When you’re getting started with investing, it’s important to research the options available to you. One such option, known as socially responsible investing (SRI), enables you to grow your money while doing good. It allows you to invest in social causes you care about. In fact, this type of investing has experienced significant growth in recent years. Socially responsible investments offer a great way to boost your assets while also making a difference.
Socially responsible investing, also known as ethical and green investing, means avoiding industries that negatively affect the environment and its people. This includes companies that produce or invest in alcohol, tobacco, gambling and weapons. Instead, SRI involves investing in companies engaged in ethical and socially conscious themes, like environmental sustainability and social justice.

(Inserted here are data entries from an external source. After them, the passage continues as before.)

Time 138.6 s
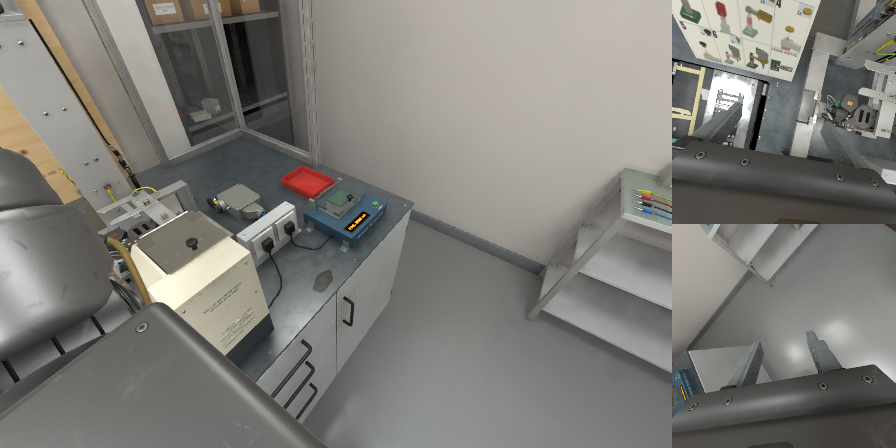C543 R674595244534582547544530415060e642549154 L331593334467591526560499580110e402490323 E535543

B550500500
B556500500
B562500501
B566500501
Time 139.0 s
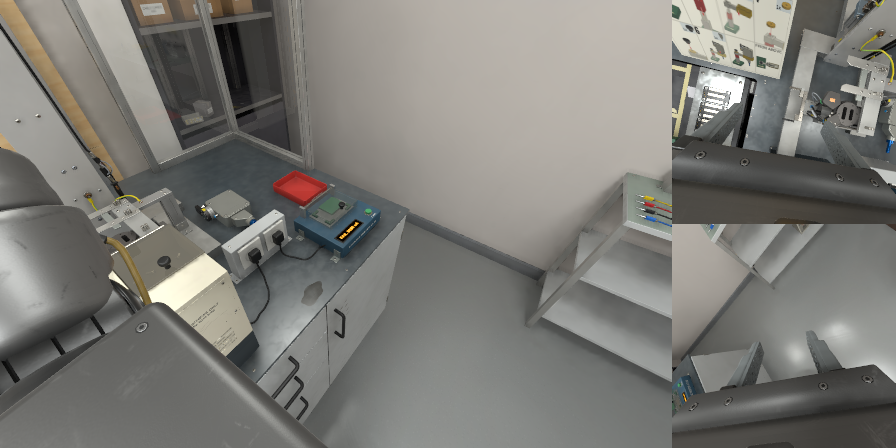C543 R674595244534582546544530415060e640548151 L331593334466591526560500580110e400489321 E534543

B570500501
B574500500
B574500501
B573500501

Some investors also consider SRI to stand for sustainable, responsible and impact investing. Regardless of your preferred definition, socially responsible investing works toward both positive change and financial gain.

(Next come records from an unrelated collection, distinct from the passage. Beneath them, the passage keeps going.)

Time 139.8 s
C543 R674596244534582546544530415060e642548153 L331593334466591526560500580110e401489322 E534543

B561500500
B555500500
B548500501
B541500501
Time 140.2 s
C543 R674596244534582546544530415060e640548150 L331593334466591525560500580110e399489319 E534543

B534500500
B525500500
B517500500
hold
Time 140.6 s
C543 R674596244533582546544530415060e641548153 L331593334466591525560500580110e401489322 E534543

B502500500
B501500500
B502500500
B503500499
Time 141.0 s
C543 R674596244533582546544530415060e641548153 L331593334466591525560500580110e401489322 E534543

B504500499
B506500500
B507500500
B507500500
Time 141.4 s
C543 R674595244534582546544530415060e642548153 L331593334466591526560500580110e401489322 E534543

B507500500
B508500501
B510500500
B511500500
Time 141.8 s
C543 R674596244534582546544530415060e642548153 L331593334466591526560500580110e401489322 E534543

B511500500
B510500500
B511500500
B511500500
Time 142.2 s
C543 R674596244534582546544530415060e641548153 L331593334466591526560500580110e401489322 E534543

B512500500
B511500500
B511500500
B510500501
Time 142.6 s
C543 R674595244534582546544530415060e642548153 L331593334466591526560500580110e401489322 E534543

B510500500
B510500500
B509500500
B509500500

Socially responsible investing considers environmental, social and corporate governance, also known as ESG criteria. These criteria help many socially responsible investors decide which companies or funds to invest in. This includes companies that respect the environment, treat their employees and suppliers fairly and promote ethical policies. Some investors believe that companies that practice good citizenship can yield greater returns than those that don’t.
SRI works the same way as any other style of investing. But SRI adds company ethics and social responsibility into the equation, instead of simply putting your money into securities for growth. SRI tends to follow political and social trends. This means they’ve been dedicated to women’s rights, civil rights and anti-war efforts in the past. Now, socially responsible investors’ focus has shifted to mostly sustainable solutions to 21st century challenges. This includes climate change and ethical business practices.

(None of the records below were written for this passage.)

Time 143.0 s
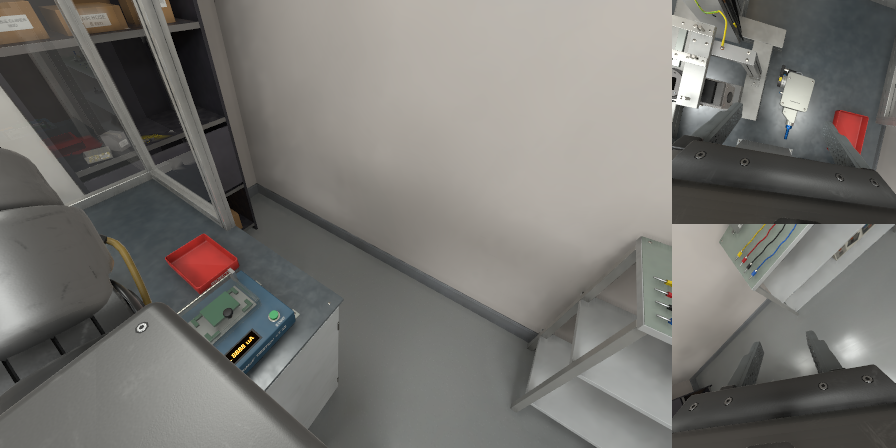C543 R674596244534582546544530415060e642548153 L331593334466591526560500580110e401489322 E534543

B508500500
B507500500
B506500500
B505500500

You have several options available to you if you want to invest in good causes. For starters, you can make socially responsible investments individually or through socially conscious mutual funds, exchange-traded funds and index funds. You can use a robo-advisor, invest directly or participate in crowd or community investing. There is also a wide range of SRI products and asset classes, like public equity investments (stocks), cash and fixed income investments, like private equity or venture capital.
Start by identifying the level of risk you’re willing to take on. Consider your income and any current investments you have, including corporate-sponsored retirement plans. Then, define what “socially responsible,” “sustainable” and “impact” mean to you. Do you want to invest according to green energy or more in female-led companies? Think about your moral, ethical, religious and social values. You’ll also have to evaluate individual companies and investments by looking beyond financial statements. Measure their potential to impact a specific cause or movement.
You should still seek competitive financial returns when looking for socially responsible investments. It’s important to recognize that while SRI may feel better than other money-making tactics, it still comes with risks. As with any investment, returns aren’t guaranteed. Assess the financial outlook of socially responsible investments as you would any others.